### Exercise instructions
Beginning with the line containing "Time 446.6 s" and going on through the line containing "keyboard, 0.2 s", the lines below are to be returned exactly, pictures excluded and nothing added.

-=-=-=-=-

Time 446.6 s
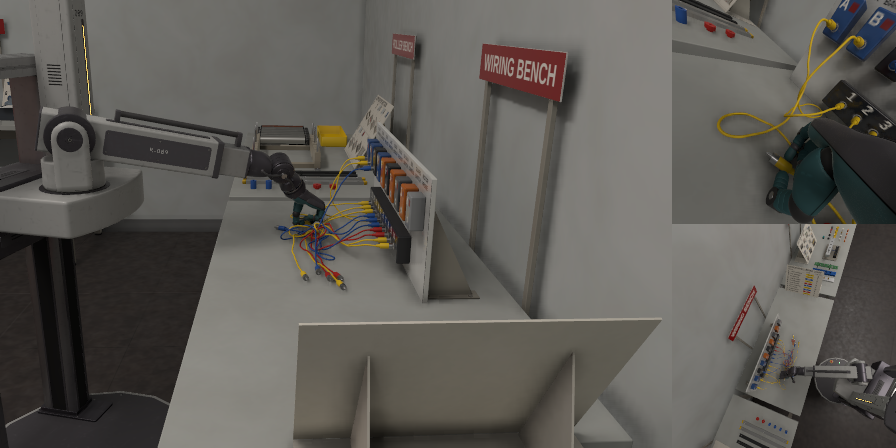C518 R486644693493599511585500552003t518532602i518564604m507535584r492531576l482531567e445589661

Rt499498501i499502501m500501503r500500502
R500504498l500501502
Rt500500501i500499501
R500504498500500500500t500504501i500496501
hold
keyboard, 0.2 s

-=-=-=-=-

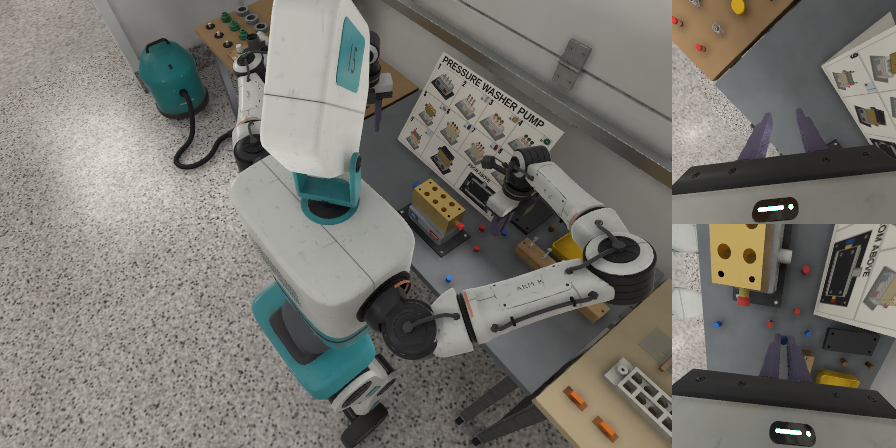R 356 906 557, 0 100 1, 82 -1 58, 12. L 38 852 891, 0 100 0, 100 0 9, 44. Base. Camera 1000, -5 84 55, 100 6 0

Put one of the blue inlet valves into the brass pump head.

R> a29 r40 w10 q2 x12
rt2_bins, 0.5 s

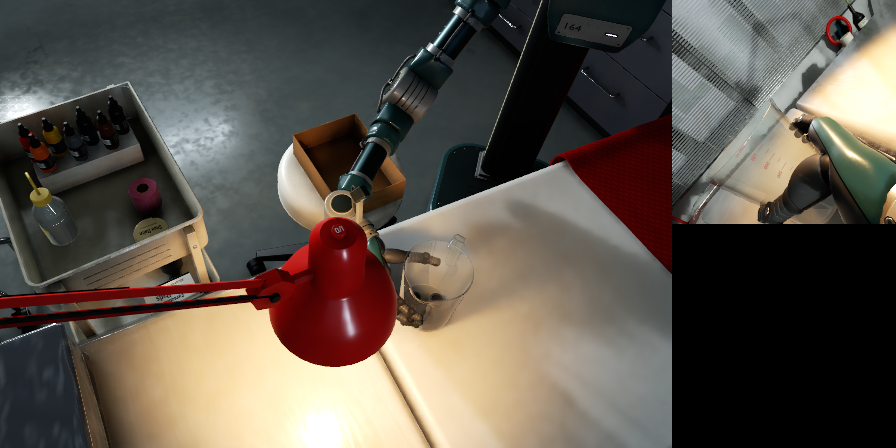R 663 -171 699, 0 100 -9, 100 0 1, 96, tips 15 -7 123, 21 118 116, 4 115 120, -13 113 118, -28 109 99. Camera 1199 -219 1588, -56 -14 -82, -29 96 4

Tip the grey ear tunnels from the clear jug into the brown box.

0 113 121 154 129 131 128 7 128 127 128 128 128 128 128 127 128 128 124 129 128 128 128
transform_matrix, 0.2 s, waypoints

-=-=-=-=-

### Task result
Time 446.6 s
C518 R486644693493599511585500552003t518532602i518564604m507535584r492531576l482531567e445589661

Rt499498501i499502501m500501503r500500502
R500504498l500501502
Rt500500501i500499501
R500504498500500500500t500504501i500496501
hold
keyboard, 0.2 s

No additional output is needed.